Science and Serendipity

The strange paradoxes of scientific discovery is that no matter how plodding and careful science is about most developments, some of the most astounding discoveries have occurred purely by accident. The most famous of these was the discovery of penicillin.

This discovery only occurred because biologist Alexander Fleming took a vacation. Returning to find that his staph bacteria petri dishes were contaminated with an invasive fungus, he observed that the fungus had repelled and killed the bacteria. The age of antibiotics was born.

Dozens more examples demonstrate that the happy accident is one of the most valuable resources in human development. One of the earliest known examples occurred when, for better or worse, some Chinese experimenters looking for the elixir of eternal life accidentally discovered gun powder, instead.

In 1938, a du Pont chemist discovered that his experimental gas had escaped its container and that a strange slippery substance was left behind. Teflon was born. Much earlier, an English pharmacist withdrew a stirring rod from his chemicals only to notice a dried clump of hard material stuck to the end of it. In trying to scrape it off, it ignited and burst into flame.

The strikable match was the result. Velcro was invented by a Swiss engineer intrigued by how burrs stuck to his dog’s coat. The implantable heart pacemaker was stumbled upon when an assistant professor accidentally grabbed the wrong size resistor from a box.

These examples are only a few of the many wonderful discoveries that have graced the world by a scientific accident. Their value is immense, and the world has grown richer by their discovery only through the adaptability of those who discovered them. In many cases, something else was the target goal at the time. Their discovery was an unanticipated byproduct born of the flexibility of the discoverer.

From Fluke to Flourish

In business, it pays hefty dividends to be flexible enough to adapt to new developments and to make use of unexpected benefits.

As the maker of a fairly unsuccessful wallpaper cleaner, Kutol Products was near bankruptcy when children began using the product to form Christmas tree ornaments in arts and crafts projects. The entrepreneurs were clever enough to see this unexpected use as a gift, and the company was saved by the new marketing of the modified product as Play-Doh.

Happy Accidents

A similar story is told of the development of another novelty toy, Silly Putty. In 1943, a World War II rubber shortage prompted the government to commission research from General Electric chemists for the creation of an alternative. The resulting elastic compound was ineffective at replacing rubber, but it was intriguing nevertheless.

Samples were circulated, but until an enterprising toy store entrepreneur named Ruth Fallgatter saw the stuff in 1949, no one had any use for it.

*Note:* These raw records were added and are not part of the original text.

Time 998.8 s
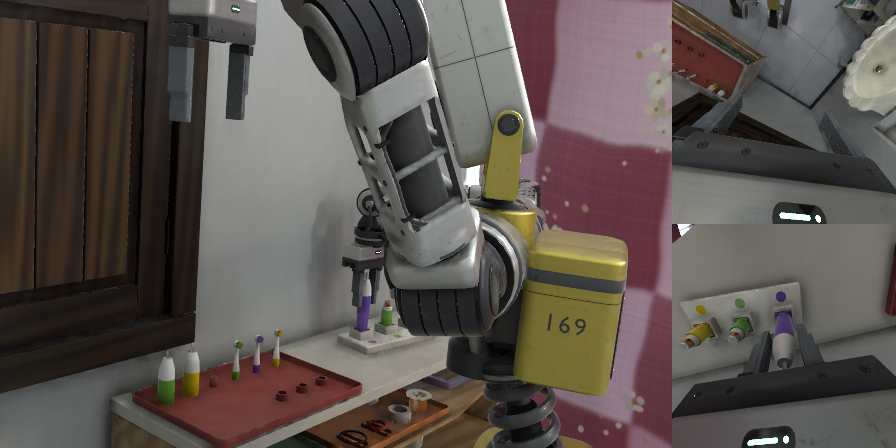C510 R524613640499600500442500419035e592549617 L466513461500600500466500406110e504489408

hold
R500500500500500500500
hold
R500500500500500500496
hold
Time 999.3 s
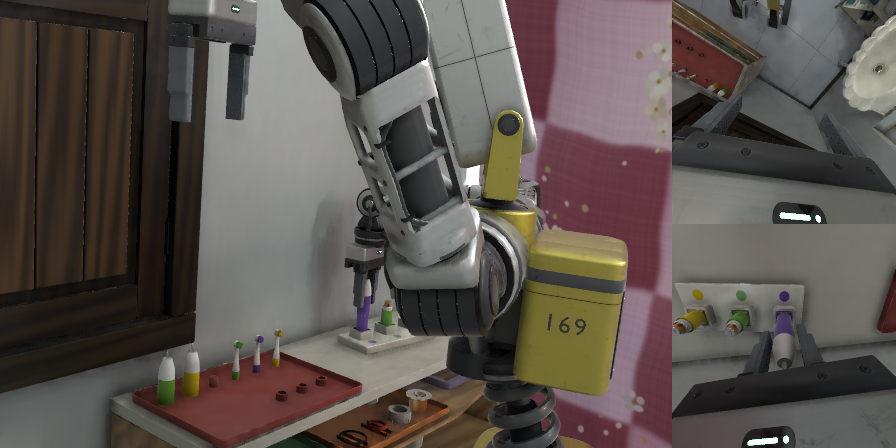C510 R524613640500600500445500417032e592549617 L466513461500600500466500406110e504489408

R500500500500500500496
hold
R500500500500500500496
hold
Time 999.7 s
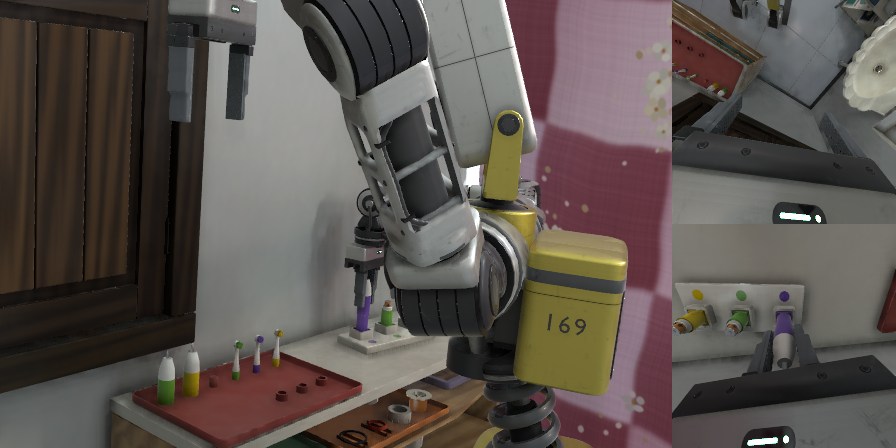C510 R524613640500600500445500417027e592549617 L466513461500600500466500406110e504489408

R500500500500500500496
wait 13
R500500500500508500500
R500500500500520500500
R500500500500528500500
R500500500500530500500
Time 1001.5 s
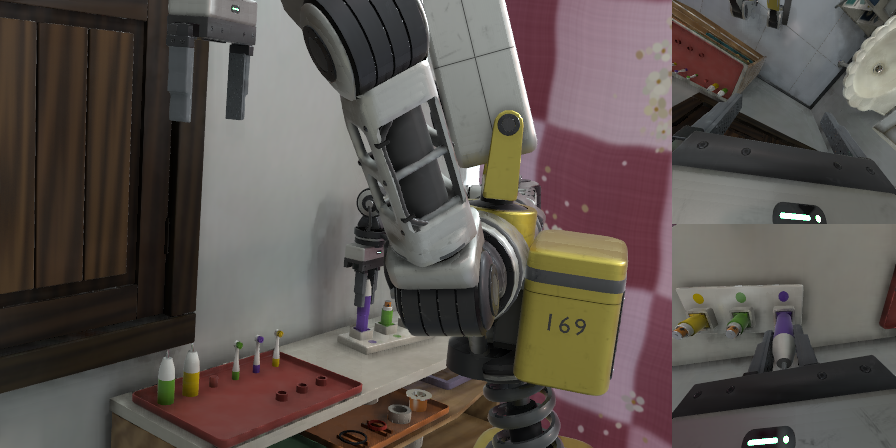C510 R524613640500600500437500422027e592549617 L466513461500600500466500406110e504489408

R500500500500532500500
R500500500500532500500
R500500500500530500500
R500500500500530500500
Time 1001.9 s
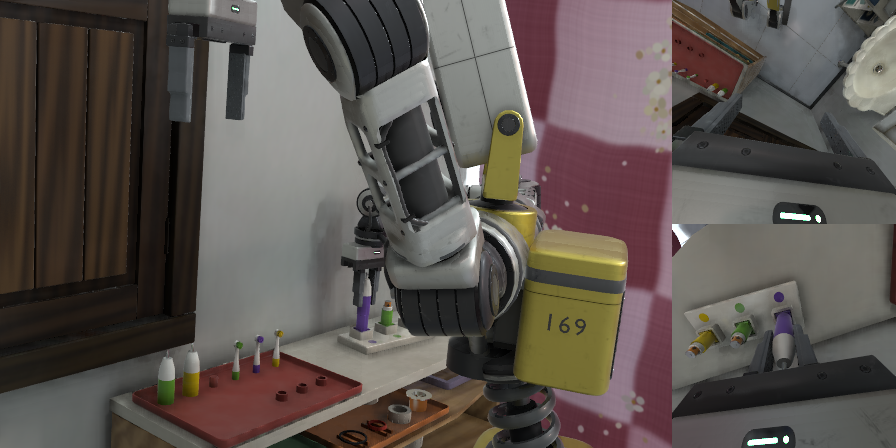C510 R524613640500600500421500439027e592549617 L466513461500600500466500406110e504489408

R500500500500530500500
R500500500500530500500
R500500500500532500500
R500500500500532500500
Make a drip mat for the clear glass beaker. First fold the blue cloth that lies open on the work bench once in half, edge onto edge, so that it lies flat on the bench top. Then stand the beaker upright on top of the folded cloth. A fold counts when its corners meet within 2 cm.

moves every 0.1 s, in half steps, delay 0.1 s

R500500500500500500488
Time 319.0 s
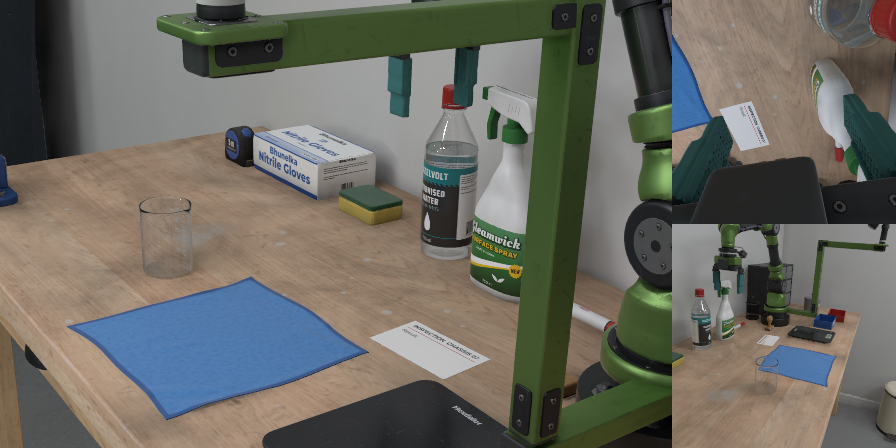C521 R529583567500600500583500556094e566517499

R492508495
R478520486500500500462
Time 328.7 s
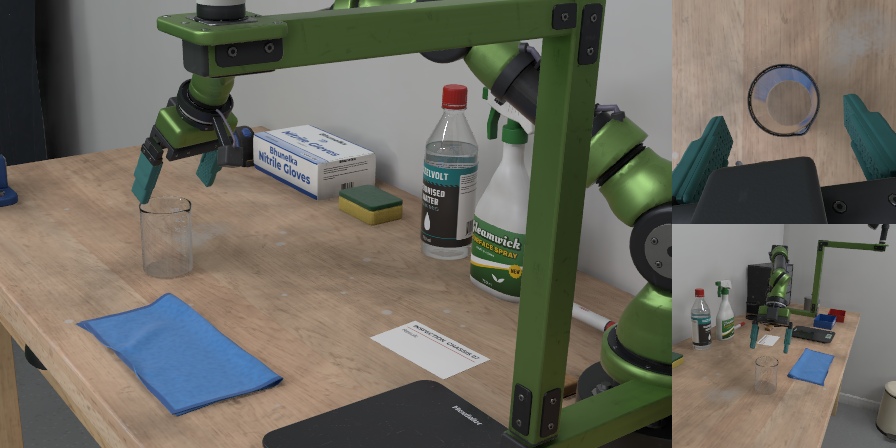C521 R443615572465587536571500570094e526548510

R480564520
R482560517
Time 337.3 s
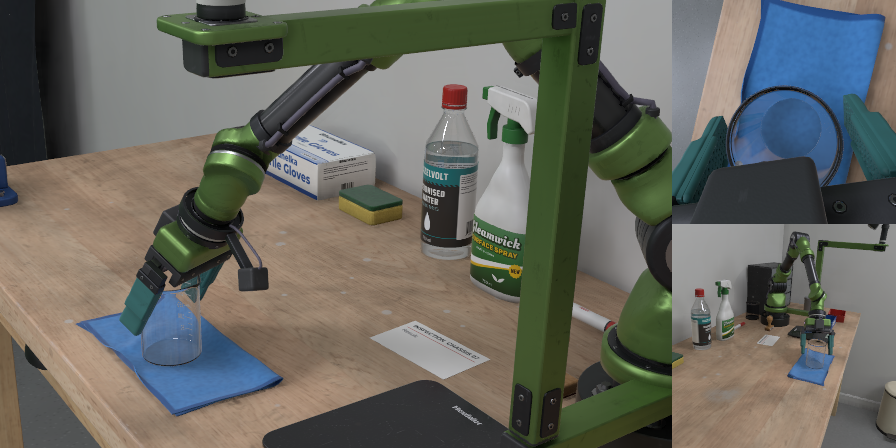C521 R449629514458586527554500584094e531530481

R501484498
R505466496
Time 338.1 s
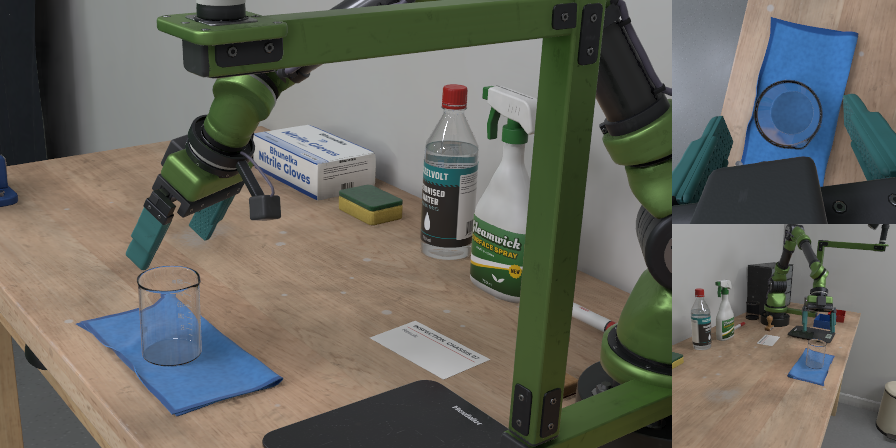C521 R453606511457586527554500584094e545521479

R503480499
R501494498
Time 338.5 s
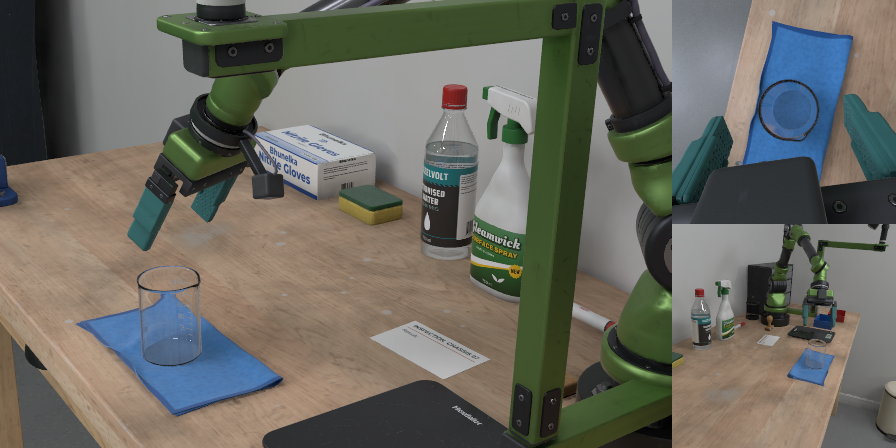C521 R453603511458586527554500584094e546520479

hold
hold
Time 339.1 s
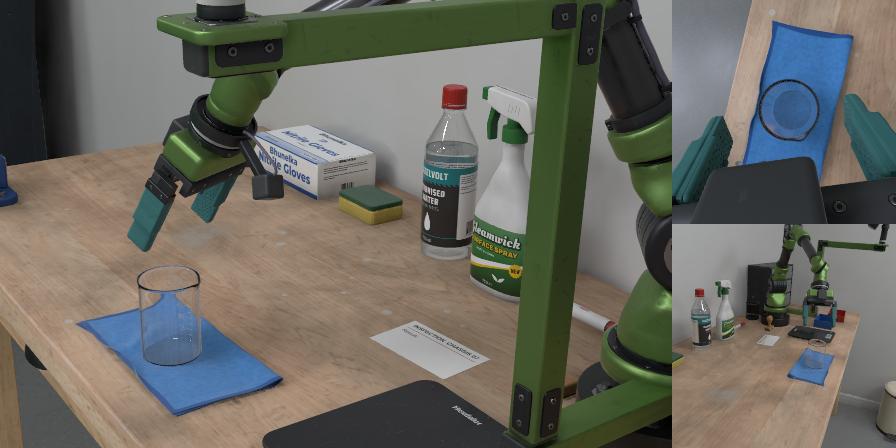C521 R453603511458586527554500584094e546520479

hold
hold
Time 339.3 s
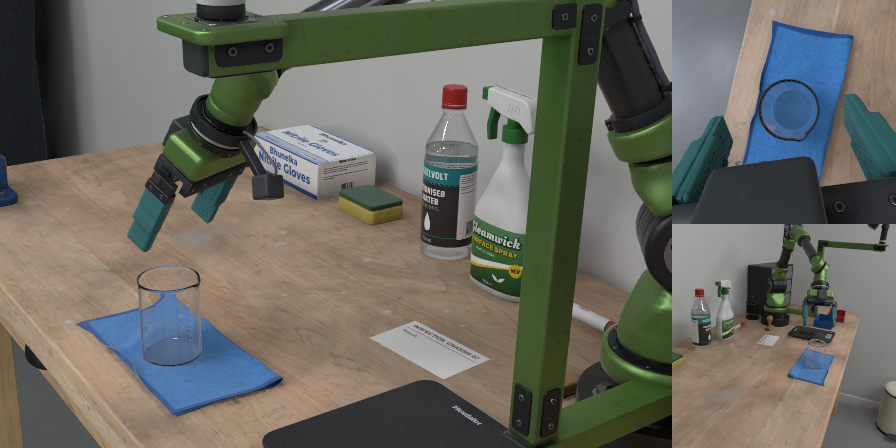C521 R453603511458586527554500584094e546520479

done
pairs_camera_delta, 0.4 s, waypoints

Fallgatter saw some potential and hired copywriter Peter Hodgson to include the item in her seasonal catalogue. While it outsold everything else in the catalogue, for some reason she lost interest and abandoned the substance.

Hitting the Mark with an Open Mind

Hodgson, however, had a clearer vision of its potential and picked up the entrepreneurial torch, renaming the product Silly Putty. It took some time, but his ability to adapt paid off. A New York Times columnist mentioned it in a very positive light, after which sales topped $750,000 in the next three days.

One Thing Leads to Another…

Speaking of gummy substances, we have alluded to the 29-year-old William Wrigley who decided to offer free baking powder as an incentive to market his scouring soap. The idea was so good that the powder became more popular than the soap. So, he offered free chewing gum to market the powder, and the gum became more popular still. Thus was born the Wrigley chewing gum empire, from humble beginnings in soap and baking powder.

Like William Wrigley, Peter Hodgson, and the brighter minds at Play-Doh’s Kutol Products, always remain alert to the potential for happy accidents and adapting to situations and possibilities. Thinking outside the box of your own business can lure serendipity right to your front door.